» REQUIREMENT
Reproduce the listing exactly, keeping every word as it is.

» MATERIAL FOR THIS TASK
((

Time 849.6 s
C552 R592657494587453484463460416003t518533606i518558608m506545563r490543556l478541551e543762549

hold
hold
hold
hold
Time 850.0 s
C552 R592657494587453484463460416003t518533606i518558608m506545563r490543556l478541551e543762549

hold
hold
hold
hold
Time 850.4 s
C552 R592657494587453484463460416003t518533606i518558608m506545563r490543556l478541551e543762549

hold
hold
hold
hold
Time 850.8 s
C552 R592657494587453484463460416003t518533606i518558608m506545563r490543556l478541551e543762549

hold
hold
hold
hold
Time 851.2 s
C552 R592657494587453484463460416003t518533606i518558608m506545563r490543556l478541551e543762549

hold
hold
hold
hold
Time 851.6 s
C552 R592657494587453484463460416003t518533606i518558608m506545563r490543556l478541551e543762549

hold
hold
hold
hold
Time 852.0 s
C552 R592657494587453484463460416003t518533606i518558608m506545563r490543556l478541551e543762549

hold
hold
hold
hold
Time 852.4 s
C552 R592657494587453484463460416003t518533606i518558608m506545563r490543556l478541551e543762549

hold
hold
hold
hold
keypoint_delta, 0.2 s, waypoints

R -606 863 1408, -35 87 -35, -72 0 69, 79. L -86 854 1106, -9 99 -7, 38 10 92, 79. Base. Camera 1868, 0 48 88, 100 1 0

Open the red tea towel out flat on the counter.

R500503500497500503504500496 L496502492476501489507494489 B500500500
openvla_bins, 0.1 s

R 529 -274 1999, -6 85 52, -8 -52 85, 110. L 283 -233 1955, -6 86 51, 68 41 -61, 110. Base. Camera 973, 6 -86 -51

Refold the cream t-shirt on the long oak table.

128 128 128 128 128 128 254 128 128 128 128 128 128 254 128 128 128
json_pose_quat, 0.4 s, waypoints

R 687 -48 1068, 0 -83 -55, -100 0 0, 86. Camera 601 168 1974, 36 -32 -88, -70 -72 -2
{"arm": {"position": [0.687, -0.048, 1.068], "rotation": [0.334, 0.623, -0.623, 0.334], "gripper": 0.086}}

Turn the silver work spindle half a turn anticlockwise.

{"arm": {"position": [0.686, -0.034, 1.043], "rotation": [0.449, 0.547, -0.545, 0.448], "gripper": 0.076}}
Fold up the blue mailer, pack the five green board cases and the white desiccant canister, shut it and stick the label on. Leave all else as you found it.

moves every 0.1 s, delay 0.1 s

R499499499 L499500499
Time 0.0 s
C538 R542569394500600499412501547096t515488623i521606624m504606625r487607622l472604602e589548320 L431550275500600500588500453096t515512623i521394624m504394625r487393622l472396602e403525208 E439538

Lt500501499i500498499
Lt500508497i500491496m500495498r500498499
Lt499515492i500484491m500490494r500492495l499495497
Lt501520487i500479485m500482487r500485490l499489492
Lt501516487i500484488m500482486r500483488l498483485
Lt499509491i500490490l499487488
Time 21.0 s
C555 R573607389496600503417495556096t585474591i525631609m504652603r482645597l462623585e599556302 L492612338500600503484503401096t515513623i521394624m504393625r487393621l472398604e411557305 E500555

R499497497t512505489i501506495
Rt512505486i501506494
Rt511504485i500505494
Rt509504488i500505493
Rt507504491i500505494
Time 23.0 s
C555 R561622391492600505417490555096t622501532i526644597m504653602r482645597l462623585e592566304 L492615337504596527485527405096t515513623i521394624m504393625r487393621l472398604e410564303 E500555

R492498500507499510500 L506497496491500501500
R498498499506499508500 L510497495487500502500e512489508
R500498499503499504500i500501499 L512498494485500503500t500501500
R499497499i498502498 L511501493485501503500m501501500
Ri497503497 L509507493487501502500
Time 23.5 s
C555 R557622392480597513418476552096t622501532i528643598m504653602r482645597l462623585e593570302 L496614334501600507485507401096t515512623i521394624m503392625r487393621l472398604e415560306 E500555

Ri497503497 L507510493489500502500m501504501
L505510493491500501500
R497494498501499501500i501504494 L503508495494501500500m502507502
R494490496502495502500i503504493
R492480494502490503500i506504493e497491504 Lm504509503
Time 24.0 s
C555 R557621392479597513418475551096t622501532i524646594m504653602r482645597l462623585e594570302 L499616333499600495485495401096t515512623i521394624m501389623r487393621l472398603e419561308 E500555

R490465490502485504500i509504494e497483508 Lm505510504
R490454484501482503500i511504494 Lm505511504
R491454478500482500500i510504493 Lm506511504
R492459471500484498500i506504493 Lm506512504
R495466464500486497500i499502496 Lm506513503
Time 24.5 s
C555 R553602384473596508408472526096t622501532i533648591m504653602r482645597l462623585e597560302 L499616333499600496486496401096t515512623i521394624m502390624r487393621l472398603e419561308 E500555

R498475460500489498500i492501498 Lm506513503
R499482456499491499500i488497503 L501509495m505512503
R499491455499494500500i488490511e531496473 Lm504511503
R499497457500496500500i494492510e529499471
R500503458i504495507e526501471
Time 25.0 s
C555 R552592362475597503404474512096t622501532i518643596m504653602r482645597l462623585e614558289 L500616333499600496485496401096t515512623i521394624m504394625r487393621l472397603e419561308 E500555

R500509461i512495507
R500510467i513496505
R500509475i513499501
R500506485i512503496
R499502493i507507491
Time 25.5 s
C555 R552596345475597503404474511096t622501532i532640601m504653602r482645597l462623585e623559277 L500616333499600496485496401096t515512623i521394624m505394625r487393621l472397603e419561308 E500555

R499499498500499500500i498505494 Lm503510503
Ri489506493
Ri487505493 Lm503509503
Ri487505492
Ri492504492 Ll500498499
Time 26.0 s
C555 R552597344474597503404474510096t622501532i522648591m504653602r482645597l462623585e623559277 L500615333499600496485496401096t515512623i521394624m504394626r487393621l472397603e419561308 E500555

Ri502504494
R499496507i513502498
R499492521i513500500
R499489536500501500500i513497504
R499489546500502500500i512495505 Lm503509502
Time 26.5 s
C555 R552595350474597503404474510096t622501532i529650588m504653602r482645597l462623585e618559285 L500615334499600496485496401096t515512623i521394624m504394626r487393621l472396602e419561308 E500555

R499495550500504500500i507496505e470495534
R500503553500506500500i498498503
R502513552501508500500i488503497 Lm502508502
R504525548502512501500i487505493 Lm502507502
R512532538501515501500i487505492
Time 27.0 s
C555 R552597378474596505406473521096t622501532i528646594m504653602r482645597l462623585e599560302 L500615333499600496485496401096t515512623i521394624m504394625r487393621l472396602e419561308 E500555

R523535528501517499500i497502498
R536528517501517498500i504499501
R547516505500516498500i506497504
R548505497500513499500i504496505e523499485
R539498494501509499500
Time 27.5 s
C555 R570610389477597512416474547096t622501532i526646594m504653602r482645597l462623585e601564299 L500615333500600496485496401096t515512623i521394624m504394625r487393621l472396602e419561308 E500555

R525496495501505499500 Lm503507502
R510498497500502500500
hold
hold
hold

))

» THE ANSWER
Time 849.6 s
C552 R592657494587453484463460416003t518533606i518558608m506545563r490543556l478541551e543762549

hold
hold
hold
hold
Time 850.0 s
C552 R592657494587453484463460416003t518533606i518558608m506545563r490543556l478541551e543762549

hold
hold
hold
hold
Time 850.4 s
C552 R592657494587453484463460416003t518533606i518558608m506545563r490543556l478541551e543762549

hold
hold
hold
hold
Time 850.8 s
C552 R592657494587453484463460416003t518533606i518558608m506545563r490543556l478541551e543762549

hold
hold
hold
hold
Time 851.2 s
C552 R592657494587453484463460416003t518533606i518558608m506545563r490543556l478541551e543762549

hold
hold
hold
hold
Time 851.6 s
C552 R592657494587453484463460416003t518533606i518558608m506545563r490543556l478541551e543762549

hold
hold
hold
hold
Time 852.0 s
C552 R592657494587453484463460416003t518533606i518558608m506545563r490543556l478541551e543762549

hold
hold
hold
hold
Time 852.4 s
C552 R592657494587453484463460416003t518533606i518558608m506545563r490543556l478541551e543762549

hold
hold
hold
hold
keypoint_delta, 0.2 s, waypoints

R -606 863 1408, -35 87 -35, -72 0 69, 79. L -86 854 1106, -9 99 -7, 38 10 92, 79. Base. Camera 1868, 0 48 88, 100 1 0

Open the red tea towel out flat on the counter.

R500503500497500503504500496 L496502492476501489507494489 B500500500
openvla_bins, 0.1 s

R 529 -274 1999, -6 85 52, -8 -52 85, 110. L 283 -233 1955, -6 86 51, 68 41 -61, 110. Base. Camera 973, 6 -86 -51

Refold the cream t-shirt on the long oak table.

128 128 128 128 128 128 254 128 128 128 128 128 128 254 128 128 128
json_pose_quat, 0.4 s, waypoints

R 687 -48 1068, 0 -83 -55, -100 0 0, 86. Camera 601 168 1974, 36 -32 -88, -70 -72 -2
{"arm": {"position": [0.687, -0.048, 1.068], "rotation": [0.334, 0.623, -0.623, 0.334], "gripper": 0.086}}

Turn the silver work spindle half a turn anticlockwise.

{"arm": {"position": [0.686, -0.034, 1.043], "rotation": [0.449, 0.547, -0.545, 0.448], "gripper": 0.076}}
Fold up the blue mailer, pack the five green board cases and the white desiccant canister, shut it and stick the label on. Leave all else as you found it.

moves every 0.1 s, delay 0.1 s

R499499499 L499500499
Time 0.0 s
C538 R542569394500600499412501547096t515488623i521606624m504606625r487607622l472604602e589548320 L431550275500600500588500453096t515512623i521394624m504394625r487393622l472396602e403525208 E439538

Lt500501499i500498499
Lt500508497i500491496m500495498r500498499
Lt499515492i500484491m500490494r500492495l499495497
Lt501520487i500479485m500482487r500485490l499489492
Lt501516487i500484488m500482486r500483488l498483485
Lt499509491i500490490l499487488
Time 21.0 s
C555 R573607389496600503417495556096t585474591i525631609m504652603r482645597l462623585e599556302 L492612338500600503484503401096t515513623i521394624m504393625r487393621l472398604e411557305 E500555

R499497497t512505489i501506495
Rt512505486i501506494
Rt511504485i500505494
Rt509504488i500505493
Rt507504491i500505494
Time 23.0 s
C555 R561622391492600505417490555096t622501532i526644597m504653602r482645597l462623585e592566304 L492615337504596527485527405096t515513623i521394624m504393625r487393621l472398604e410564303 E500555

R492498500507499510500 L506497496491500501500
R498498499506499508500 L510497495487500502500e512489508
R500498499503499504500i500501499 L512498494485500503500t500501500
R499497499i498502498 L511501493485501503500m501501500
Ri497503497 L509507493487501502500
Time 23.5 s
C555 R557622392480597513418476552096t622501532i528643598m504653602r482645597l462623585e593570302 L496614334501600507485507401096t515512623i521394624m503392625r487393621l472398604e415560306 E500555

Ri497503497 L507510493489500502500m501504501
L505510493491500501500
R497494498501499501500i501504494 L503508495494501500500m502507502
R494490496502495502500i503504493
R492480494502490503500i506504493e497491504 Lm504509503
Time 24.0 s
C555 R557621392479597513418475551096t622501532i524646594m504653602r482645597l462623585e594570302 L499616333499600495485495401096t515512623i521394624m501389623r487393621l472398603e419561308 E500555

R490465490502485504500i509504494e497483508 Lm505510504
R490454484501482503500i511504494 Lm505511504
R491454478500482500500i510504493 Lm506511504
R492459471500484498500i506504493 Lm506512504
R495466464500486497500i499502496 Lm506513503
Time 24.5 s
C555 R553602384473596508408472526096t622501532i533648591m504653602r482645597l462623585e597560302 L499616333499600496486496401096t515512623i521394624m502390624r487393621l472398603e419561308 E500555

R498475460500489498500i492501498 Lm506513503
R499482456499491499500i488497503 L501509495m505512503
R499491455499494500500i488490511e531496473 Lm504511503
R499497457500496500500i494492510e529499471
R500503458i504495507e526501471
Time 25.0 s
C555 R552592362475597503404474512096t622501532i518643596m504653602r482645597l462623585e614558289 L500616333499600496485496401096t515512623i521394624m504394625r487393621l472397603e419561308 E500555

R500509461i512495507
R500510467i513496505
R500509475i513499501
R500506485i512503496
R499502493i507507491
Time 25.5 s
C555 R552596345475597503404474511096t622501532i532640601m504653602r482645597l462623585e623559277 L500616333499600496485496401096t515512623i521394624m505394625r487393621l472397603e419561308 E500555

R499499498500499500500i498505494 Lm503510503
Ri489506493
Ri487505493 Lm503509503
Ri487505492
Ri492504492 Ll500498499
Time 26.0 s
C555 R552597344474597503404474510096t622501532i522648591m504653602r482645597l462623585e623559277 L500615333499600496485496401096t515512623i521394624m504394626r487393621l472397603e419561308 E500555

Ri502504494
R499496507i513502498
R499492521i513500500
R499489536500501500500i513497504
R499489546500502500500i512495505 Lm503509502
Time 26.5 s
C555 R552595350474597503404474510096t622501532i529650588m504653602r482645597l462623585e618559285 L500615334499600496485496401096t515512623i521394624m504394626r487393621l472396602e419561308 E500555

R499495550500504500500i507496505e470495534
R500503553500506500500i498498503
R502513552501508500500i488503497 Lm502508502
R504525548502512501500i487505493 Lm502507502
R512532538501515501500i487505492
Time 27.0 s
C555 R552597378474596505406473521096t622501532i528646594m504653602r482645597l462623585e599560302 L500615333499600496485496401096t515512623i521394624m504394625r487393621l472396602e419561308 E500555

R523535528501517499500i497502498
R536528517501517498500i504499501
R547516505500516498500i506497504
R548505497500513499500i504496505e523499485
R539498494501509499500
Time 27.5 s
C555 R570610389477597512416474547096t622501532i526646594m504653602r482645597l462623585e601564299 L500615333500600496485496401096t515512623i521394624m504394625r487393621l472396602e419561308 E500555

R525496495501505499500 Lm503507502
R510498497500502500500
hold
hold
hold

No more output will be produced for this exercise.